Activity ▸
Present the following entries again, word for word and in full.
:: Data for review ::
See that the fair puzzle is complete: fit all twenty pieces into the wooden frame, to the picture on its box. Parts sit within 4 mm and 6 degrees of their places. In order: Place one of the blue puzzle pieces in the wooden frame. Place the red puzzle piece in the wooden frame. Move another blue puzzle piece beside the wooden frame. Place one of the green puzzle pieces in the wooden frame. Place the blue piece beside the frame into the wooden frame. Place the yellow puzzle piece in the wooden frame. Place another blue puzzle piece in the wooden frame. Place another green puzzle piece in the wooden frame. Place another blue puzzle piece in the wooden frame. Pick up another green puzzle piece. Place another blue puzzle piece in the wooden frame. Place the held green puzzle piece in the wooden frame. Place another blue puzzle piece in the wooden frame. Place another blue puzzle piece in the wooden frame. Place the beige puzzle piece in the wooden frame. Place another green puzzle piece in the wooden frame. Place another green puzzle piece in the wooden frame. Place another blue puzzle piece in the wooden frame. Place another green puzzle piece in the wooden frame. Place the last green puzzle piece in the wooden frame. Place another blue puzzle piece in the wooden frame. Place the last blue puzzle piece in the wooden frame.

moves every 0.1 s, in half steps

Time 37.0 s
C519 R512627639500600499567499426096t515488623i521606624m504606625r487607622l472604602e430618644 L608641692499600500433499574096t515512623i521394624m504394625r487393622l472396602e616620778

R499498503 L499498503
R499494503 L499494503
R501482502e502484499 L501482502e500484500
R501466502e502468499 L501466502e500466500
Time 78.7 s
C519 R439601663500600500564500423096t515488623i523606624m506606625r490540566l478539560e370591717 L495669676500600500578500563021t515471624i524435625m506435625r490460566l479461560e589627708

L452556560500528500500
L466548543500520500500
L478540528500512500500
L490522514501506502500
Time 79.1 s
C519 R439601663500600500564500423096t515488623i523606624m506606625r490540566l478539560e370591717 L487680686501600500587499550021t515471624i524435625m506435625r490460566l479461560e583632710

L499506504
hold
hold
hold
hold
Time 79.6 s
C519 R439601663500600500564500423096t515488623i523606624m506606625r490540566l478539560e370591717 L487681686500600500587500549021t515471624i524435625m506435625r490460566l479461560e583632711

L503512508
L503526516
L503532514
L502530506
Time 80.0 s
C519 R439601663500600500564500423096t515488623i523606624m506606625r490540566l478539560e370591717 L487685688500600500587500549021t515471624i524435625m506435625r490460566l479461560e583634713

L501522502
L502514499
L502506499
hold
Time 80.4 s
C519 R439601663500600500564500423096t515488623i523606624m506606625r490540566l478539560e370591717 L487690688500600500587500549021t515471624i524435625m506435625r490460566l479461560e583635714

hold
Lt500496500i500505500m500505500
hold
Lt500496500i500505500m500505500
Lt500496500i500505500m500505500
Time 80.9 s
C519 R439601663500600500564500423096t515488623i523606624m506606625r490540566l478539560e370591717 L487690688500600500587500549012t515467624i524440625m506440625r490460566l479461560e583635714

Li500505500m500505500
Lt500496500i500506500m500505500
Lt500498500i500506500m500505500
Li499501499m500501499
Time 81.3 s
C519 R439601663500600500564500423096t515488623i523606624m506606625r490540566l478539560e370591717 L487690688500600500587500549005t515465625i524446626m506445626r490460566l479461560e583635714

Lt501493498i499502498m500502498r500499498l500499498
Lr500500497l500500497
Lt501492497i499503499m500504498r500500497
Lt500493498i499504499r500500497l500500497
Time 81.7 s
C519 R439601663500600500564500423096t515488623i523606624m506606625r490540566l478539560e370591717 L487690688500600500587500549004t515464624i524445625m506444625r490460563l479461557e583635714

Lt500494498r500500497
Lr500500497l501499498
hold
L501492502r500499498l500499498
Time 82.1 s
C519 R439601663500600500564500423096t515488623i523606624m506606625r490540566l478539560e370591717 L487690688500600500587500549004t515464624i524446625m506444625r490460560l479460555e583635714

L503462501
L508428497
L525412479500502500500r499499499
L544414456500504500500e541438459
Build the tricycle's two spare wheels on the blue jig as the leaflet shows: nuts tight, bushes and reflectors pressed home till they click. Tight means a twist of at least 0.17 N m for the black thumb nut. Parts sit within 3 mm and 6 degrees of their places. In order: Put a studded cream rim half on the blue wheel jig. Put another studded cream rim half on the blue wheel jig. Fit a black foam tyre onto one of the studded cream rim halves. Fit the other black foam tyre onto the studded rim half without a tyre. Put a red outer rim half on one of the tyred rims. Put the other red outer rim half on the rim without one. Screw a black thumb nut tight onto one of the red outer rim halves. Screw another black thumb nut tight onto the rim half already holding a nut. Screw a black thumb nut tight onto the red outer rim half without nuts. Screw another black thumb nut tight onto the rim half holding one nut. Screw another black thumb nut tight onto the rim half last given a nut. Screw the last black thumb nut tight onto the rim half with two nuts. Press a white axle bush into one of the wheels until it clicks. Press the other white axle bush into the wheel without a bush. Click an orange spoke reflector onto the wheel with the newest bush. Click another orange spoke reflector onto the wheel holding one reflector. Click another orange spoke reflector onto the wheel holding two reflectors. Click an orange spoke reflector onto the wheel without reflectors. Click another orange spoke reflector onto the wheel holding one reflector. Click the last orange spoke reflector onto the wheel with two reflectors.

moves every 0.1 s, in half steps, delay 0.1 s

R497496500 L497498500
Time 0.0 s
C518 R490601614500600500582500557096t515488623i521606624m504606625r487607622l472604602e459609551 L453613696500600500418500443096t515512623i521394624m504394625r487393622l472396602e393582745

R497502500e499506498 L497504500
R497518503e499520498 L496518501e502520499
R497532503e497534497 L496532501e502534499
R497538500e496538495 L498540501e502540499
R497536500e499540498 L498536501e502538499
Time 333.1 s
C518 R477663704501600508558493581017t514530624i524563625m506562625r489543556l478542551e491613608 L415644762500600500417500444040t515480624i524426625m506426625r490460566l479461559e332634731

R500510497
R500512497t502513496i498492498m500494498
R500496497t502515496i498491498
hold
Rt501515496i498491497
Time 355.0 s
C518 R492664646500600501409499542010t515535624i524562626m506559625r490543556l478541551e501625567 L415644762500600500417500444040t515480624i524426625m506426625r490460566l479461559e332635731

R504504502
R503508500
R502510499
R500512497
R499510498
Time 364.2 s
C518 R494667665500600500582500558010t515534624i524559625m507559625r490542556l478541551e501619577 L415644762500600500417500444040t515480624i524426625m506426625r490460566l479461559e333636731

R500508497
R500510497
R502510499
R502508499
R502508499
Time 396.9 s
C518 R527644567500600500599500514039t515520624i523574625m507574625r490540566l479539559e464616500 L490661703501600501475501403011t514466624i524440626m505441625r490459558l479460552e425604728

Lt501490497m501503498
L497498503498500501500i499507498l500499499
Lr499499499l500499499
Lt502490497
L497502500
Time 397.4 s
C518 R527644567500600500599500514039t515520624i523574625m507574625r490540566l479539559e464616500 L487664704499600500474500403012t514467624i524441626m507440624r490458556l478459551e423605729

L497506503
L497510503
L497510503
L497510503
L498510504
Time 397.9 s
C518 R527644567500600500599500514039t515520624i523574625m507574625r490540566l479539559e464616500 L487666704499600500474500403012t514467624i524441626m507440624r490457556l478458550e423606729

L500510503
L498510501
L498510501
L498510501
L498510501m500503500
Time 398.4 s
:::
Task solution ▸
See that the fair puzzle is complete: fit all twenty pieces into the wooden frame, to the picture on its box. Parts sit within 4 mm and 6 degrees of their places. In order: Place one of the blue puzzle pieces in the wooden frame. Place the red puzzle piece in the wooden frame. Move another blue puzzle piece beside the wooden frame. Place one of the green puzzle pieces in the wooden frame. Place the blue piece beside the frame into the wooden frame. Place the yellow puzzle piece in the wooden frame. Place another blue puzzle piece in the wooden frame. Place another green puzzle piece in the wooden frame. Place another blue puzzle piece in the wooden frame. Pick up another green puzzle piece. Place another blue puzzle piece in the wooden frame. Place the held green puzzle piece in the wooden frame. Place another blue puzzle piece in the wooden frame. Place another blue puzzle piece in the wooden frame. Place the beige puzzle piece in the wooden frame. Place another green puzzle piece in the wooden frame. Place another green puzzle piece in the wooden frame. Place another blue puzzle piece in the wooden frame. Place another green puzzle piece in the wooden frame. Place the last green puzzle piece in the wooden frame. Place another blue puzzle piece in the wooden frame. Place the last blue puzzle piece in the wooden frame.

moves every 0.1 s, in half steps

Time 37.0 s
C519 R512627639500600499567499426096t515488623i521606624m504606625r487607622l472604602e430618644 L608641692499600500433499574096t515512623i521394624m504394625r487393622l472396602e616620778

R499498503 L499498503
R499494503 L499494503
R501482502e502484499 L501482502e500484500
R501466502e502468499 L501466502e500466500
Time 78.7 s
C519 R439601663500600500564500423096t515488623i523606624m506606625r490540566l478539560e370591717 L495669676500600500578500563021t515471624i524435625m506435625r490460566l479461560e589627708

L452556560500528500500
L466548543500520500500
L478540528500512500500
L490522514501506502500
Time 79.1 s
C519 R439601663500600500564500423096t515488623i523606624m506606625r490540566l478539560e370591717 L487680686501600500587499550021t515471624i524435625m506435625r490460566l479461560e583632710

L499506504
hold
hold
hold
hold
Time 79.6 s
C519 R439601663500600500564500423096t515488623i523606624m506606625r490540566l478539560e370591717 L487681686500600500587500549021t515471624i524435625m506435625r490460566l479461560e583632711

L503512508
L503526516
L503532514
L502530506
Time 80.0 s
C519 R439601663500600500564500423096t515488623i523606624m506606625r490540566l478539560e370591717 L487685688500600500587500549021t515471624i524435625m506435625r490460566l479461560e583634713

L501522502
L502514499
L502506499
hold
Time 80.4 s
C519 R439601663500600500564500423096t515488623i523606624m506606625r490540566l478539560e370591717 L487690688500600500587500549021t515471624i524435625m506435625r490460566l479461560e583635714

hold
Lt500496500i500505500m500505500
hold
Lt500496500i500505500m500505500
Lt500496500i500505500m500505500
Time 80.9 s
C519 R439601663500600500564500423096t515488623i523606624m506606625r490540566l478539560e370591717 L487690688500600500587500549012t515467624i524440625m506440625r490460566l479461560e583635714

Li500505500m500505500
Lt500496500i500506500m500505500
Lt500498500i500506500m500505500
Li499501499m500501499
Time 81.3 s
C519 R439601663500600500564500423096t515488623i523606624m506606625r490540566l478539560e370591717 L487690688500600500587500549005t515465625i524446626m506445626r490460566l479461560e583635714

Lt501493498i499502498m500502498r500499498l500499498
Lr500500497l500500497
Lt501492497i499503499m500504498r500500497
Lt500493498i499504499r500500497l500500497
Time 81.7 s
C519 R439601663500600500564500423096t515488623i523606624m506606625r490540566l478539560e370591717 L487690688500600500587500549004t515464624i524445625m506444625r490460563l479461557e583635714

Lt500494498r500500497
Lr500500497l501499498
hold
L501492502r500499498l500499498
Time 82.1 s
C519 R439601663500600500564500423096t515488623i523606624m506606625r490540566l478539560e370591717 L487690688500600500587500549004t515464624i524446625m506444625r490460560l479460555e583635714

L503462501
L508428497
L525412479500502500500r499499499
L544414456500504500500e541438459
Build the tricycle's two spare wheels on the blue jig as the leaflet shows: nuts tight, bushes and reflectors pressed home till they click. Tight means a twist of at least 0.17 N m for the black thumb nut. Parts sit within 3 mm and 6 degrees of their places. In order: Put a studded cream rim half on the blue wheel jig. Put another studded cream rim half on the blue wheel jig. Fit a black foam tyre onto one of the studded cream rim halves. Fit the other black foam tyre onto the studded rim half without a tyre. Put a red outer rim half on one of the tyred rims. Put the other red outer rim half on the rim without one. Screw a black thumb nut tight onto one of the red outer rim halves. Screw another black thumb nut tight onto the rim half already holding a nut. Screw a black thumb nut tight onto the red outer rim half without nuts. Screw another black thumb nut tight onto the rim half holding one nut. Screw another black thumb nut tight onto the rim half last given a nut. Screw the last black thumb nut tight onto the rim half with two nuts. Press a white axle bush into one of the wheels until it clicks. Press the other white axle bush into the wheel without a bush. Click an orange spoke reflector onto the wheel with the newest bush. Click another orange spoke reflector onto the wheel holding one reflector. Click another orange spoke reflector onto the wheel holding two reflectors. Click an orange spoke reflector onto the wheel without reflectors. Click another orange spoke reflector onto the wheel holding one reflector. Click the last orange spoke reflector onto the wheel with two reflectors.

moves every 0.1 s, in half steps, delay 0.1 s

R497496500 L497498500
Time 0.0 s
C518 R490601614500600500582500557096t515488623i521606624m504606625r487607622l472604602e459609551 L453613696500600500418500443096t515512623i521394624m504394625r487393622l472396602e393582745

R497502500e499506498 L497504500
R497518503e499520498 L496518501e502520499
R497532503e497534497 L496532501e502534499
R497538500e496538495 L498540501e502540499
R497536500e499540498 L498536501e502538499
Time 333.1 s
C518 R477663704501600508558493581017t514530624i524563625m506562625r489543556l478542551e491613608 L415644762500600500417500444040t515480624i524426625m506426625r490460566l479461559e332634731

R500510497
R500512497t502513496i498492498m500494498
R500496497t502515496i498491498
hold
Rt501515496i498491497
Time 355.0 s
C518 R492664646500600501409499542010t515535624i524562626m506559625r490543556l478541551e501625567 L415644762500600500417500444040t515480624i524426625m506426625r490460566l479461559e332635731

R504504502
R503508500
R502510499
R500512497
R499510498
Time 364.2 s
C518 R494667665500600500582500558010t515534624i524559625m507559625r490542556l478541551e501619577 L415644762500600500417500444040t515480624i524426625m506426625r490460566l479461559e333636731

R500508497
R500510497
R502510499
R502508499
R502508499
Time 396.9 s
C518 R527644567500600500599500514039t515520624i523574625m507574625r490540566l479539559e464616500 L490661703501600501475501403011t514466624i524440626m505441625r490459558l479460552e425604728

Lt501490497m501503498
L497498503498500501500i499507498l500499499
Lr499499499l500499499
Lt502490497
L497502500
Time 397.4 s
C518 R527644567500600500599500514039t515520624i523574625m507574625r490540566l479539559e464616500 L487664704499600500474500403012t514467624i524441626m507440624r490458556l478459551e423605729

L497506503
L497510503
L497510503
L497510503
L498510504
Time 397.9 s
C518 R527644567500600500599500514039t515520624i523574625m507574625r490540566l479539559e464616500 L487666704499600500474500403012t514467624i524441626m507440624r490457556l478458550e423606729

L500510503
L498510501
L498510501
L498510501
L498510501m500503500
Time 398.4 s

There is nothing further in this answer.